Que sont les variants et que savons-nous au sujet de l’efficacité des vaccins contre eux?

Chaque fois que le virus se transmet d’une personne à l’autre, il y a une possibilité de mutation. La grande majorité des mutations ne changent pas les caractéristiques du virus ou, si elles le font, ce n’est pas significatif. Il y a trois variants principaux qui sont préoccupants : le B117, qui a d’abord été identifié au Royaume-Uni et qui est associé à une plus forte transmissibilité et une plus grande gravité de la maladie. Le suivant est le B1351, qui a été identifié en Afrique du Sud et qui est associé à une plus grande transmissibilité. Les deux autres, soit le P1 et le P2, ont été identifiés au Brésil. Est-ce que le Moderna fonctionne contre les variants? Pour les variants d’Afrique du Sud et du Royaume-Uni, la réponse est oui. Pour ce qui est des variants brésiliens, nous attendons encore les résultats des recherches. Alors il y a certaines préoccupations, mais jusqu’à maintenant nous sommes assez contents – le Moderna semble fonctionner très bien et nous continuons d’être à l’affût de toute indication du contraire. 
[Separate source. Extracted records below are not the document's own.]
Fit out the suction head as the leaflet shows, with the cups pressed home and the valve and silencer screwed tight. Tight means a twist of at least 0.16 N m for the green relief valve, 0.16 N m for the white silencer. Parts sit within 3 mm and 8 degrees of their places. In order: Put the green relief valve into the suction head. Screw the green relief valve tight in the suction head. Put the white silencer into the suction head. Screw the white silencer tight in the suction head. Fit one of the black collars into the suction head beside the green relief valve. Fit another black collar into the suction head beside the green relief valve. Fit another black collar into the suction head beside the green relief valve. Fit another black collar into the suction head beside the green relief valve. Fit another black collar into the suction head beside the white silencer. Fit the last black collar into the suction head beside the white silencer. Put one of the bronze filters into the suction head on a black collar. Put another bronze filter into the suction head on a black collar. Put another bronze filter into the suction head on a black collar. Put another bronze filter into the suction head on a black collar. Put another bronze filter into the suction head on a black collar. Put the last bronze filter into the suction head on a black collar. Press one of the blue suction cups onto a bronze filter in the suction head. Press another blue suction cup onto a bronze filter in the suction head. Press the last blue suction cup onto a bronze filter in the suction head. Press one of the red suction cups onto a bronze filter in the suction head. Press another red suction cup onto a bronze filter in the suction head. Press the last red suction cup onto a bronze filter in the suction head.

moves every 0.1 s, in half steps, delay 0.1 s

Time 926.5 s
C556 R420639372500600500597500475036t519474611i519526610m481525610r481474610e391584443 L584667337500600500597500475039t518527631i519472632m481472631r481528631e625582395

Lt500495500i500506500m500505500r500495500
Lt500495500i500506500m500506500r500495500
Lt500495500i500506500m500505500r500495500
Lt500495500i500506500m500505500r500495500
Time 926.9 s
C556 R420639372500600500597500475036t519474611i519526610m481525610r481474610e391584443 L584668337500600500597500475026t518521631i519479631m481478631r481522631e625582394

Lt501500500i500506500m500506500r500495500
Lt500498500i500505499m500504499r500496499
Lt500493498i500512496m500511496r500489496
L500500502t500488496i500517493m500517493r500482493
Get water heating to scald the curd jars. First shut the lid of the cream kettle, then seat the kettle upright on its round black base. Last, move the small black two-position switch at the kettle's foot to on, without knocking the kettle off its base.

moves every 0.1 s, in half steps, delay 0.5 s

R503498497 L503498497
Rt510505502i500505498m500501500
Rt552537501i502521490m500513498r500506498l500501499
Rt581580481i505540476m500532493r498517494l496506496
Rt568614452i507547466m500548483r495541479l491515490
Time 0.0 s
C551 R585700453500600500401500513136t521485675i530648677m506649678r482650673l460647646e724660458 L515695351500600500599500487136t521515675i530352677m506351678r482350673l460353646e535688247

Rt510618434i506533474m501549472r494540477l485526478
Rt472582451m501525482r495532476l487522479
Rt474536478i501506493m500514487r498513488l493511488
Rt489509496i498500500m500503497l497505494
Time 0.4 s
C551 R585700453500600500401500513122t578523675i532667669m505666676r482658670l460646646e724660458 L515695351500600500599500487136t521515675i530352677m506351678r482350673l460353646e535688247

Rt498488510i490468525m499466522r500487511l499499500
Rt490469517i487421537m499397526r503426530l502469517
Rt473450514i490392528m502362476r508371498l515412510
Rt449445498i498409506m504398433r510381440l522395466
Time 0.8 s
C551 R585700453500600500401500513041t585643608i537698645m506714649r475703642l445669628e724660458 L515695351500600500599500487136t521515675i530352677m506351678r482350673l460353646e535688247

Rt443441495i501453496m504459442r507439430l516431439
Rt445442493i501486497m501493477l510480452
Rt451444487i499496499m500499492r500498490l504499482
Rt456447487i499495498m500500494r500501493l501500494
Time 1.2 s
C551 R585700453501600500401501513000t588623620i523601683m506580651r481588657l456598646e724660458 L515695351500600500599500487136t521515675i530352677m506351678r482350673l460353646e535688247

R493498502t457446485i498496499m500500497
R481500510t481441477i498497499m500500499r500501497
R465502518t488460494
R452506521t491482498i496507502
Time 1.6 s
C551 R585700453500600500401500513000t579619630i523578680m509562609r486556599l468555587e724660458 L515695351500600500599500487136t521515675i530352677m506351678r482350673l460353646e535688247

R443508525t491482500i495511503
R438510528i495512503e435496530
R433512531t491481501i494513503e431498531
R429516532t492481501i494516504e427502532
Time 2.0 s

Que diriez-vous à ceux qui pourraient être encore hésitants?

À parler franc, choisir de ne pas recevoir le vaccin, ça veut dire que vous n’aurez pas mal au bras, mais que vous aurez un risque accru de contracter la COVID-19 et toutes les conséquences graves pour la santé qu’elle entraîne. Sans oublier que vous demeurerez plus susceptible de la transmettre à autrui. Je ne veux pas être extrême ou dramatique, mais la COVID-19 a réellement perturbé les opérations des FAC. Pour chaque cas au sein d’une unité, on compte en moyenne 12 personnes qui doivent se mettre en quarantaine. Alors chaque cas – et nous en avons eu notre part – a une incidence majeure. Il ne s’agit pas seulement de recevoir le vaccin pour vous en tant qu’individu. À une plus grande échelle démographique, une fois que nous aurons une proportion assez forte de personnes immunisées, nous pourrons examiner comment réduire graduellement les exigences de la quarantaine. Soyez informés et soyez vaccinés. Si vous avez une question, c’est légitime. Nous ne voulons pas que les gens viennent à contrecœur. Nous n’essayons pas de leurrer les gens pour qu’ils soient vaccinés. Le vaccin est sécuritaire et la COVID-19 est dangereuse.